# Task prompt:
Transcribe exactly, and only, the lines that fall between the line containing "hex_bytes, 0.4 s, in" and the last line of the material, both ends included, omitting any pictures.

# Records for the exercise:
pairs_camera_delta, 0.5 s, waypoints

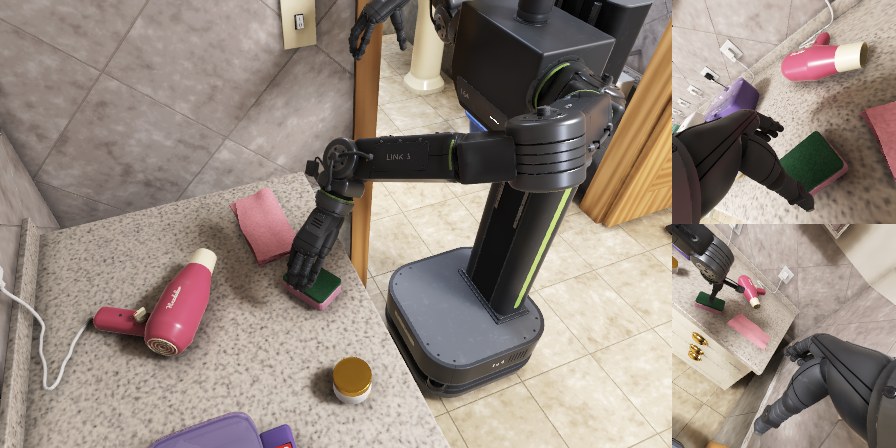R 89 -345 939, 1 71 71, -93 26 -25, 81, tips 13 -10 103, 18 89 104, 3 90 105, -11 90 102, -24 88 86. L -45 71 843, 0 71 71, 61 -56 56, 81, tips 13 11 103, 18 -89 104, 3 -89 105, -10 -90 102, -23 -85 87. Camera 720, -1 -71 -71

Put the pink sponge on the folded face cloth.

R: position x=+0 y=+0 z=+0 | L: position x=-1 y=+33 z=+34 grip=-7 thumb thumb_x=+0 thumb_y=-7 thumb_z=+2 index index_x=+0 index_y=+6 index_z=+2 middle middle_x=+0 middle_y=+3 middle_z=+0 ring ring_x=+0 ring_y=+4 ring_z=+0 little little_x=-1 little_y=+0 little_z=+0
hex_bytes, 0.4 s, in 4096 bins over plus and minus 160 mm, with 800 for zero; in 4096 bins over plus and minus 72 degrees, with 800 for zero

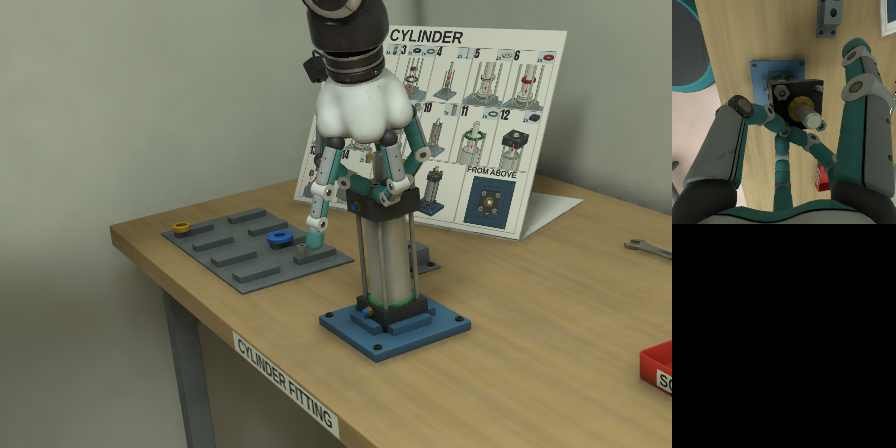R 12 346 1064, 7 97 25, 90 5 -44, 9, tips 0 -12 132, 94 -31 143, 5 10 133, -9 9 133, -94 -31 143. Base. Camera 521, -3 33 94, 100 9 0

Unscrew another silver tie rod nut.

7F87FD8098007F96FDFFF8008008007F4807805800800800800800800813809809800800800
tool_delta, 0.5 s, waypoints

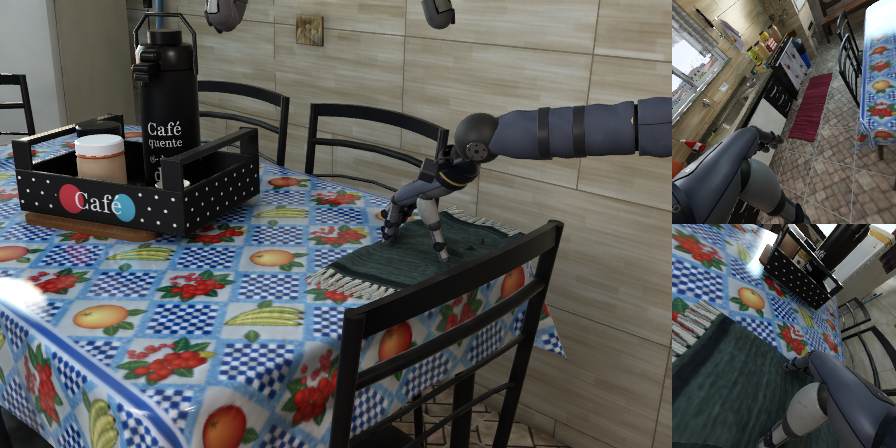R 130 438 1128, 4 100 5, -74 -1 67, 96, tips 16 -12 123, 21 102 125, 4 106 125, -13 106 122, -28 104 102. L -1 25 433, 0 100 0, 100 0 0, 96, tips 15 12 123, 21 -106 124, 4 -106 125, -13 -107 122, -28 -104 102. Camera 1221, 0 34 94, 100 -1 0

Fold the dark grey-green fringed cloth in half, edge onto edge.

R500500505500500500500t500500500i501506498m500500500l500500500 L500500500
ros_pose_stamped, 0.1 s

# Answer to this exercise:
hex_bytes, 0.4 s, in 4096 bins over plus and minus 160 mm, with 800 for zero; in 4096 bins over plus and minus 72 degrees, with 800 for zero

R 12 346 1064, 7 97 25, 90 5 -44, 9, tips 0 -12 132, 94 -31 143, 5 10 133, -9 9 133, -94 -31 143. Base. Camera 521, -3 33 94, 100 9 0

Unscrew another silver tie rod nut.

7F87FD8098007F96FDFFF8008008007F4807805800800800800800800813809809800800800
tool_delta, 0.5 s, waypoints

R 130 438 1128, 4 100 5, -74 -1 67, 96, tips 16 -12 123, 21 102 125, 4 106 125, -13 106 122, -28 104 102. L -1 25 433, 0 100 0, 100 0 0, 96, tips 15 12 123, 21 -106 124, 4 -106 125, -13 -107 122, -28 -104 102. Camera 1221, 0 34 94, 100 -1 0

Fold the dark grey-green fringed cloth in half, edge onto edge.

R500500505500500500500t500500500i501506498m500500500l500500500 L500500500
ros_pose_stamped, 0.1 s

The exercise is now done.